My advice would be to do this on a weekend, make it a Sunday night dinner and start the brining Saturday. Be patient, read all the directions about 7 times before embarking; I know I did. The result is a stunner. I plan to tea smoke a whole bunch of things. Next up, Andrea's Carmel Lacquered Pork Belly.

Tea Smoked Chicken - From Andrea Reusing


2 quarts water
6 garlic cloves - smashed
5 dried red chiles
4 star anise pods
3 tablespoons honey
(1) 2-inch piece of fresh ginger, peeled and thinly sliced
zest of an orange removed with a vegetable peeler
1 cinnamon stick
1 cup soy sauce
1 small yellow onion, quartered
1 tablespoon sugar

Combine everything in a pot and bring to boil, allow to simmer for 10 minutes, let cool. While the brine is cooking I gather the smoking ingredients and but in a container for use the next day.

Smoking Mixture

1/2 cup jasmine rice
1/4 cup plus 2 tablespoons sugar
1/4 cup plus 2 tablespoons loose black tea
4 star anise pods, broken into pieces
4 dried red chiles, broken into pieces


(1) 3.3-3.7 lb. chicken
vegetable oil
1 Tsp. crushed Sichuan peppercorns, crushed

When the brine has cooled to room temperature place the chicken in the pot, making sure it is covered in brine and place in fridge for 24 hours.
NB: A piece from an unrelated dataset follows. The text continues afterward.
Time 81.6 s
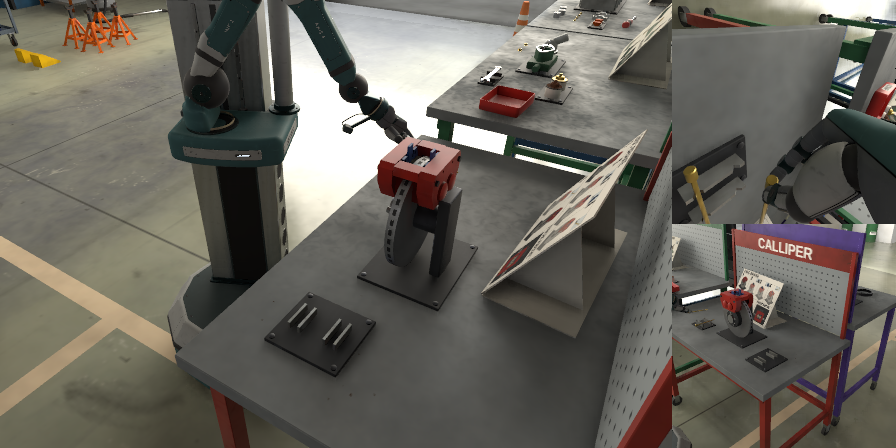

Remove chicken from brine and pat dry, coat with vegetable oil and sprinkle with salt and peppercorns. For the smoking I used a broiler pan on my stove top. Wrap the bottom portion of the broiler pan 2x in heavy aluminum foil, spread the smoking mixture on the half of the pan over the burner, put the broiler rack on top and the bird on the broiler rack. Tent with foil making sure there is a good seal all around. Turn your kitchen vent fan on now and preheat oven to 375. Turn up the burner to high for 2 minutes, reduce to medium for 3 minutes, turn off heat and keep bird covered for 5 more minutes, uncover and let rest for 10 minutes. Andrea then recommends you cook the bird at 375 for 35 minutes and then at 425 for another 35. I found after turning up the heat I only needed another 15 minutes until the bird was completely cooked. Let rest for 10 minutes prior to carving.